Since production environments are dynamic–that is, data profiles may change, you may add new clients and enable new features–performance monitoring is crucial. Ongoing monitoring is as much about identifying and responding to potential failures as it is about ensuring the services goals are consistently met even as the production environment changes. Before going into production, you should have a robust monitoring system for all the producers, consumers, topics, and any other Kafka or Confluent components you’re using.

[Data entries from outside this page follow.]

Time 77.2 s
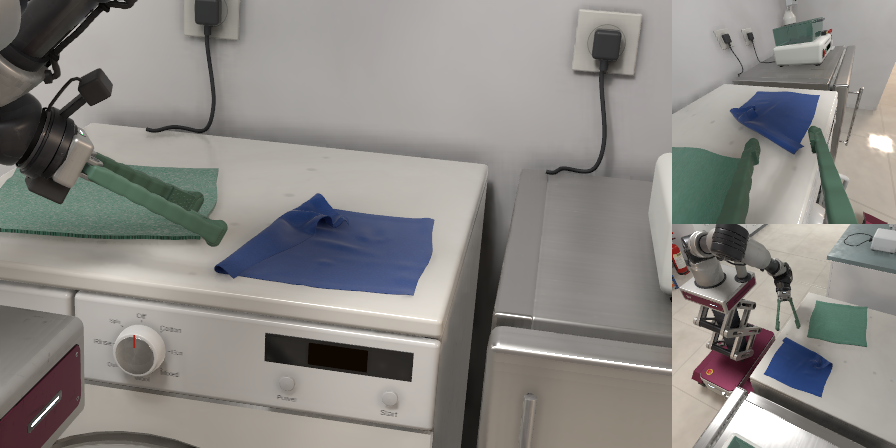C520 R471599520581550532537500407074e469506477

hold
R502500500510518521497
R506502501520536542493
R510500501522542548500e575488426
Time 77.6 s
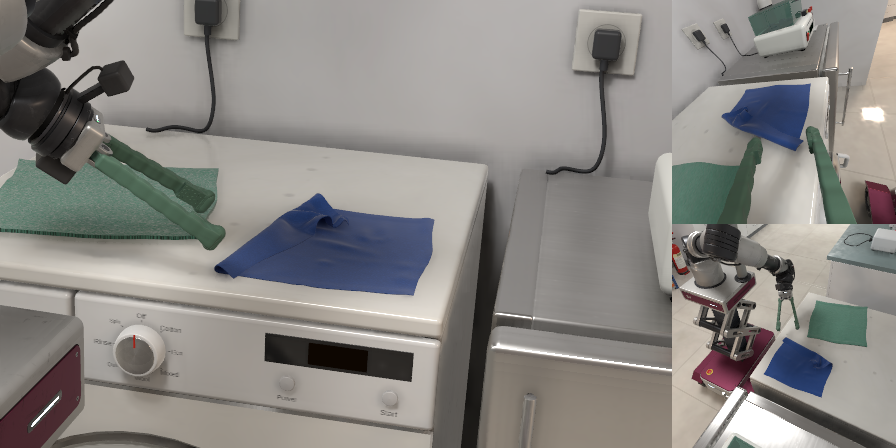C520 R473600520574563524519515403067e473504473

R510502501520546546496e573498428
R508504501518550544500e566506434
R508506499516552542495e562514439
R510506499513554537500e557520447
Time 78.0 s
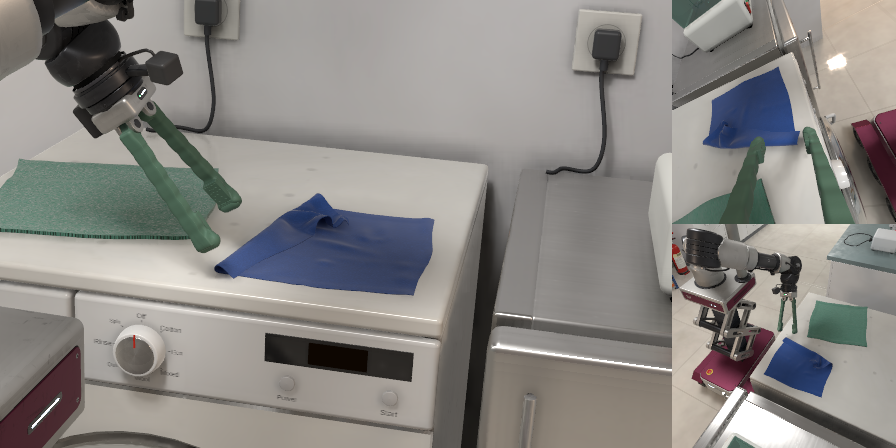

The information in this page helps you configure a robust performance monitoring system when working with Confluent Cloud.

Metrics API

The Confluent Cloud Metrics provides programmatic access to actionable metrics for your Confluent Cloud deployment, including server-side metrics for the Confluent-managed services. However, the Metrics API does not allow you to get client-side metrics. To retrieve client-side metrics, see Producers and Consumers.

The Metrics API is enabled by default, and aggregates metrics at the topic and cluster level. Any authorized user can gain access to the metrics, which allows you to monitor overall usage and performance. To get started with the Metrics API, see the Confluent Cloud Metrics documentation.

You can use the Metrics API to query metrics at the following granularities (other resolutions are available if needed):

  • Bytes produced per minute grouped by topic
  • Bytes consumed per minute grouped by topic
  • Max retained bytes per hour over two hours for a given topic
  • Max retained bytes per hour over two hours for a given cluster

You can retrieve the metrics easily over the internet using HTTPS, capturing them at regular intervals to get a time series and an operational view of cluster performance. You can integrate the metrics into any cloud provider monitoring tools like Azure Monitor, Google Cloud’s operations suite (formerly Stackdriver), or Amazon CloudWatch, or into existing monitoring systems like Prometheus and Datadog, and then plot them in a time series graph to see usage over time. When writing your own application to use the Metrics API, see the full API specification to use advanced features.

Client JMX metrics

Kafka applications expose some internal Java Management Extensions (JMX) metrics, and many users run JMX exporters to feed the metrics into their monitoring systems. You can retrieve JMX metrics for your client applications and the services you manage (though not for the Confluent-managed services, which are not directly exposed to users) by starting your Kafka client applications with the JMX_PORT environment variable configured. There are many Kafka-internal metrics that are exposed through JMX to provide insight on the performance of your applications.

Producers

Throttling

Depending on your Confluent Cloud service plan, you may be limited to certain throughput rates for produce (write). If your client applications exceed the produce rates, the quotas on the brokers detect it and the brokers throttle the client application requests. It’s important to ensure your applications aren’t consuming more resources than they should be. If the brokers throttle the client application requests, consider the following two options:

  • Make modifications to the application to optimize its throughput. For more information on how to optimize throughput, see Optimize Confluent Cloud Clients for Throughput.
  • Choose a cluster configuration with higher limits. In Confluent Cloud, you can choose from Standard and Dedicated clusters (customizable for higher limits). The Metrics API can give you some indication of throughput from the server side, but it doesn’t provide throughput metrics on the client side. For more information about cluster limits, see Kafka Cluster Types in Confluent Cloud.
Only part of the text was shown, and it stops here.